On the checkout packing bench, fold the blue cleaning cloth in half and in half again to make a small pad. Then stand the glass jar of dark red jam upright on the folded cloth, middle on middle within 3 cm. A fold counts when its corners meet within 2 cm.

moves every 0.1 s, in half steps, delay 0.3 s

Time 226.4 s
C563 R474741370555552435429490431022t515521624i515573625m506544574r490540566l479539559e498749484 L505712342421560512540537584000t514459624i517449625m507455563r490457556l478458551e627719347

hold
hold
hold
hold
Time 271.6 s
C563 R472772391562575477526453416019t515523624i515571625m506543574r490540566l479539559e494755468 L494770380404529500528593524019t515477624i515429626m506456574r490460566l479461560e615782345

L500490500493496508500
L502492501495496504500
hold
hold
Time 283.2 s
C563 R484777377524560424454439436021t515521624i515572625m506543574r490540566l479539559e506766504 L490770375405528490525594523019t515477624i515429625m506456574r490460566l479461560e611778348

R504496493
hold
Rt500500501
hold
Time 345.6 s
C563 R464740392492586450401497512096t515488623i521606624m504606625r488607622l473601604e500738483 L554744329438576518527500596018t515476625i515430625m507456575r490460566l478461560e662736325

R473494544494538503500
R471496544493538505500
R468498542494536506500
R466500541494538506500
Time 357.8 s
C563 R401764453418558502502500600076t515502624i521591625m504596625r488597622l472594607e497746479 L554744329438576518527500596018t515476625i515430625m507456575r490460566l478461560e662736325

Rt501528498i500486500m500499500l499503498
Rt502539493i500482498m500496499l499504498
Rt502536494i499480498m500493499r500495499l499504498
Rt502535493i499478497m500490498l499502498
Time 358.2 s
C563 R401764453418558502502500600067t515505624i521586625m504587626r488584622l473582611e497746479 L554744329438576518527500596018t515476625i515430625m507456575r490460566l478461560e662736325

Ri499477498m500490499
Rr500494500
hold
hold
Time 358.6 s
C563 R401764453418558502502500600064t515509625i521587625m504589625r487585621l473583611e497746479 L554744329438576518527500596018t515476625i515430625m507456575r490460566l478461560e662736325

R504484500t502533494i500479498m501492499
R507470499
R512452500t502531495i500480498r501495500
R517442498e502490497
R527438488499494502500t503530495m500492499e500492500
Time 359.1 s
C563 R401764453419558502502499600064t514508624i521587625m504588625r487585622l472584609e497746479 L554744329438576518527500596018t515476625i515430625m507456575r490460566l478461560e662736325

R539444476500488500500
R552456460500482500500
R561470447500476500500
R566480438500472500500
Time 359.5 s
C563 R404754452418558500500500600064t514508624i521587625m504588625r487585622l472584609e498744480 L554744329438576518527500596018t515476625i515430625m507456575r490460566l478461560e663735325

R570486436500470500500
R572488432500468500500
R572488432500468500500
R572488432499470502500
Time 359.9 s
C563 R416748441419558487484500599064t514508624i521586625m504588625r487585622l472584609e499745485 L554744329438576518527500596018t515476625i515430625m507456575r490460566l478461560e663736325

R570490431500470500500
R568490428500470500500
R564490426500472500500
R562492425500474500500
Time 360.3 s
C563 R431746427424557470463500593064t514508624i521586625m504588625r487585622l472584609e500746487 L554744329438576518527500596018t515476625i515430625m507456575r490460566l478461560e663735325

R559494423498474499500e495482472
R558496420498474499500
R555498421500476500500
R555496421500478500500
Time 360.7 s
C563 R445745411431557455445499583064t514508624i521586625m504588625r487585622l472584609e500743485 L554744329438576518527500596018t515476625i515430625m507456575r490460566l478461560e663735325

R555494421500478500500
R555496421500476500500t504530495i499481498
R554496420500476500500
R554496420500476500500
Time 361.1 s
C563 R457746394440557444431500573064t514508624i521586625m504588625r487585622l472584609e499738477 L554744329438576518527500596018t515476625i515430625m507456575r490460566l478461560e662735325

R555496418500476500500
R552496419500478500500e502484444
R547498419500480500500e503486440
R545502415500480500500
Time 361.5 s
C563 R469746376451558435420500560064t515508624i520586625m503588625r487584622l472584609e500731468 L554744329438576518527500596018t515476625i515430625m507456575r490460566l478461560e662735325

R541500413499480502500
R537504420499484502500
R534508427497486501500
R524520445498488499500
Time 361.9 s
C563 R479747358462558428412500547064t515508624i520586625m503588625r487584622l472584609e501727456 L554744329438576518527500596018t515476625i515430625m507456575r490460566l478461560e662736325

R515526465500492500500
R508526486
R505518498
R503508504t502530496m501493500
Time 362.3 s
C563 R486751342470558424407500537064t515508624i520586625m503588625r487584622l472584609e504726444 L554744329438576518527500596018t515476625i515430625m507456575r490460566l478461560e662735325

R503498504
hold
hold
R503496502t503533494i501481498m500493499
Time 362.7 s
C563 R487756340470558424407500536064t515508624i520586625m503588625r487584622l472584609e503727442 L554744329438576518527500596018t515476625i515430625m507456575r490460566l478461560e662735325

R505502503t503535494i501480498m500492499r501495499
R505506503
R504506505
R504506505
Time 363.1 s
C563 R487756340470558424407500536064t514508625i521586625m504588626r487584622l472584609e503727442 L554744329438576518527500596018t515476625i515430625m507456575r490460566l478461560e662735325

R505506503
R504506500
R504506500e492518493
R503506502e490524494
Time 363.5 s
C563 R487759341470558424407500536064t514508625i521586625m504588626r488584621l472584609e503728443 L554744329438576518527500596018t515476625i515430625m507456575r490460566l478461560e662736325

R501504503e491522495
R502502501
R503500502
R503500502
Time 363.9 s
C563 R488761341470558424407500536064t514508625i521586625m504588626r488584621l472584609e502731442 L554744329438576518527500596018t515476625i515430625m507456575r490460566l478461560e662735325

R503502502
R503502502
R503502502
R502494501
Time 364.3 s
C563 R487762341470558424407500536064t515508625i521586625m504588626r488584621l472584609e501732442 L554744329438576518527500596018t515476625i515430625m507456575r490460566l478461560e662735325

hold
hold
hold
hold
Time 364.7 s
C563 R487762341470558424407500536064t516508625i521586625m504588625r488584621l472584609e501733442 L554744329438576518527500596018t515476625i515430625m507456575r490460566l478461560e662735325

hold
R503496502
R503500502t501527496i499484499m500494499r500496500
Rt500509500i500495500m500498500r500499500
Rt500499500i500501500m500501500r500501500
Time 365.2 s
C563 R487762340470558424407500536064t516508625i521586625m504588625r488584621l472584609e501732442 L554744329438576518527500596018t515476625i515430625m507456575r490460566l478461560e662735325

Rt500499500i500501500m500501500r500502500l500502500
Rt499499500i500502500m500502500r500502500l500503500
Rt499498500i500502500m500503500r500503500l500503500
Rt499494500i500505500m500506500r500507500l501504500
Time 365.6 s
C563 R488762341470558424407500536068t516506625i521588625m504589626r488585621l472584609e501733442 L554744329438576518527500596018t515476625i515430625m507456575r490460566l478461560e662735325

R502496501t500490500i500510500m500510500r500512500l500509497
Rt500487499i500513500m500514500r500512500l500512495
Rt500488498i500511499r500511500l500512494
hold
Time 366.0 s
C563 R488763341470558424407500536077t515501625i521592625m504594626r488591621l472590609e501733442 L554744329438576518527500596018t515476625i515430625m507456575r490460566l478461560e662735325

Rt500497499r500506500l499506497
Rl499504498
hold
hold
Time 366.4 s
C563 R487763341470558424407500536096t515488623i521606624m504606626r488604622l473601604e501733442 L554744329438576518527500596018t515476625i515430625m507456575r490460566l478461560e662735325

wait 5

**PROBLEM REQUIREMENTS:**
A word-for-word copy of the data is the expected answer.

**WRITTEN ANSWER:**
On the checkout packing bench, fold the blue cleaning cloth in half and in half again to make a small pad. Then stand the glass jar of dark red jam upright on the folded cloth, middle on middle within 3 cm. A fold counts when its corners meet within 2 cm.

moves every 0.1 s, in half steps, delay 0.3 s

Time 226.4 s
C563 R474741370555552435429490431022t515521624i515573625m506544574r490540566l479539559e498749484 L505712342421560512540537584000t514459624i517449625m507455563r490457556l478458551e627719347

hold
hold
hold
hold
Time 271.6 s
C563 R472772391562575477526453416019t515523624i515571625m506543574r490540566l479539559e494755468 L494770380404529500528593524019t515477624i515429626m506456574r490460566l479461560e615782345

L500490500493496508500
L502492501495496504500
hold
hold
Time 283.2 s
C563 R484777377524560424454439436021t515521624i515572625m506543574r490540566l479539559e506766504 L490770375405528490525594523019t515477624i515429625m506456574r490460566l479461560e611778348

R504496493
hold
Rt500500501
hold
Time 345.6 s
C563 R464740392492586450401497512096t515488623i521606624m504606625r488607622l473601604e500738483 L554744329438576518527500596018t515476625i515430625m507456575r490460566l478461560e662736325

R473494544494538503500
R471496544493538505500
R468498542494536506500
R466500541494538506500
Time 357.8 s
C563 R401764453418558502502500600076t515502624i521591625m504596625r488597622l472594607e497746479 L554744329438576518527500596018t515476625i515430625m507456575r490460566l478461560e662736325

Rt501528498i500486500m500499500l499503498
Rt502539493i500482498m500496499l499504498
Rt502536494i499480498m500493499r500495499l499504498
Rt502535493i499478497m500490498l499502498
Time 358.2 s
C563 R401764453418558502502500600067t515505624i521586625m504587626r488584622l473582611e497746479 L554744329438576518527500596018t515476625i515430625m507456575r490460566l478461560e662736325

Ri499477498m500490499
Rr500494500
hold
hold
Time 358.6 s
C563 R401764453418558502502500600064t515509625i521587625m504589625r487585621l473583611e497746479 L554744329438576518527500596018t515476625i515430625m507456575r490460566l478461560e662736325

R504484500t502533494i500479498m501492499
R507470499
R512452500t502531495i500480498r501495500
R517442498e502490497
R527438488499494502500t503530495m500492499e500492500
Time 359.1 s
C563 R401764453419558502502499600064t514508624i521587625m504588625r487585622l472584609e497746479 L554744329438576518527500596018t515476625i515430625m507456575r490460566l478461560e662736325

R539444476500488500500
R552456460500482500500
R561470447500476500500
R566480438500472500500
Time 359.5 s
C563 R404754452418558500500500600064t514508624i521587625m504588625r487585622l472584609e498744480 L554744329438576518527500596018t515476625i515430625m507456575r490460566l478461560e663735325

R570486436500470500500
R572488432500468500500
R572488432500468500500
R572488432499470502500
Time 359.9 s
C563 R416748441419558487484500599064t514508624i521586625m504588625r487585622l472584609e499745485 L554744329438576518527500596018t515476625i515430625m507456575r490460566l478461560e663736325

R570490431500470500500
R568490428500470500500
R564490426500472500500
R562492425500474500500
Time 360.3 s
C563 R431746427424557470463500593064t514508624i521586625m504588625r487585622l472584609e500746487 L554744329438576518527500596018t515476625i515430625m507456575r490460566l478461560e663735325

R559494423498474499500e495482472
R558496420498474499500
R555498421500476500500
R555496421500478500500
Time 360.7 s
C563 R445745411431557455445499583064t514508624i521586625m504588625r487585622l472584609e500743485 L554744329438576518527500596018t515476625i515430625m507456575r490460566l478461560e663735325

R555494421500478500500
R555496421500476500500t504530495i499481498
R554496420500476500500
R554496420500476500500
Time 361.1 s
C563 R457746394440557444431500573064t514508624i521586625m504588625r487585622l472584609e499738477 L554744329438576518527500596018t515476625i515430625m507456575r490460566l478461560e662735325

R555496418500476500500
R552496419500478500500e502484444
R547498419500480500500e503486440
R545502415500480500500
Time 361.5 s
C563 R469746376451558435420500560064t515508624i520586625m503588625r487584622l472584609e500731468 L554744329438576518527500596018t515476625i515430625m507456575r490460566l478461560e662735325

R541500413499480502500
R537504420499484502500
R534508427497486501500
R524520445498488499500
Time 361.9 s
C563 R479747358462558428412500547064t515508624i520586625m503588625r487584622l472584609e501727456 L554744329438576518527500596018t515476625i515430625m507456575r490460566l478461560e662736325

R515526465500492500500
R508526486
R505518498
R503508504t502530496m501493500
Time 362.3 s
C563 R486751342470558424407500537064t515508624i520586625m503588625r487584622l472584609e504726444 L554744329438576518527500596018t515476625i515430625m507456575r490460566l478461560e662735325

R503498504
hold
hold
R503496502t503533494i501481498m500493499
Time 362.7 s
C563 R487756340470558424407500536064t515508624i520586625m503588625r487584622l472584609e503727442 L554744329438576518527500596018t515476625i515430625m507456575r490460566l478461560e662735325

R505502503t503535494i501480498m500492499r501495499
R505506503
R504506505
R504506505
Time 363.1 s
C563 R487756340470558424407500536064t514508625i521586625m504588626r487584622l472584609e503727442 L554744329438576518527500596018t515476625i515430625m507456575r490460566l478461560e662735325

R505506503
R504506500
R504506500e492518493
R503506502e490524494
Time 363.5 s
C563 R487759341470558424407500536064t514508625i521586625m504588626r488584621l472584609e503728443 L554744329438576518527500596018t515476625i515430625m507456575r490460566l478461560e662736325

R501504503e491522495
R502502501
R503500502
R503500502
Time 363.9 s
C563 R488761341470558424407500536064t514508625i521586625m504588626r488584621l472584609e502731442 L554744329438576518527500596018t515476625i515430625m507456575r490460566l478461560e662735325

R503502502
R503502502
R503502502
R502494501
Time 364.3 s
C563 R487762341470558424407500536064t515508625i521586625m504588626r488584621l472584609e501732442 L554744329438576518527500596018t515476625i515430625m507456575r490460566l478461560e662735325

hold
hold
hold
hold
Time 364.7 s
C563 R487762341470558424407500536064t516508625i521586625m504588625r488584621l472584609e501733442 L554744329438576518527500596018t515476625i515430625m507456575r490460566l478461560e662735325

hold
R503496502
R503500502t501527496i499484499m500494499r500496500
Rt500509500i500495500m500498500r500499500
Rt500499500i500501500m500501500r500501500
Time 365.2 s
C563 R487762340470558424407500536064t516508625i521586625m504588625r488584621l472584609e501732442 L554744329438576518527500596018t515476625i515430625m507456575r490460566l478461560e662735325

Rt500499500i500501500m500501500r500502500l500502500
Rt499499500i500502500m500502500r500502500l500503500
Rt499498500i500502500m500503500r500503500l500503500
Rt499494500i500505500m500506500r500507500l501504500
Time 365.6 s
C563 R488762341470558424407500536068t516506625i521588625m504589626r488585621l472584609e501733442 L554744329438576518527500596018t515476625i515430625m507456575r490460566l478461560e662735325

R502496501t500490500i500510500m500510500r500512500l500509497
Rt500487499i500513500m500514500r500512500l500512495
Rt500488498i500511499r500511500l500512494
hold
Time 366.0 s
C563 R488763341470558424407500536077t515501625i521592625m504594626r488591621l472590609e501733442 L554744329438576518527500596018t515476625i515430625m507456575r490460566l478461560e662735325

Rt500497499r500506500l499506497
Rl499504498
hold
hold
Time 366.4 s
C563 R487763341470558424407500536096t515488623i521606624m504606626r488604622l473601604e501733442 L554744329438576518527500596018t515476625i515430625m507456575r490460566l478461560e662735325

wait 5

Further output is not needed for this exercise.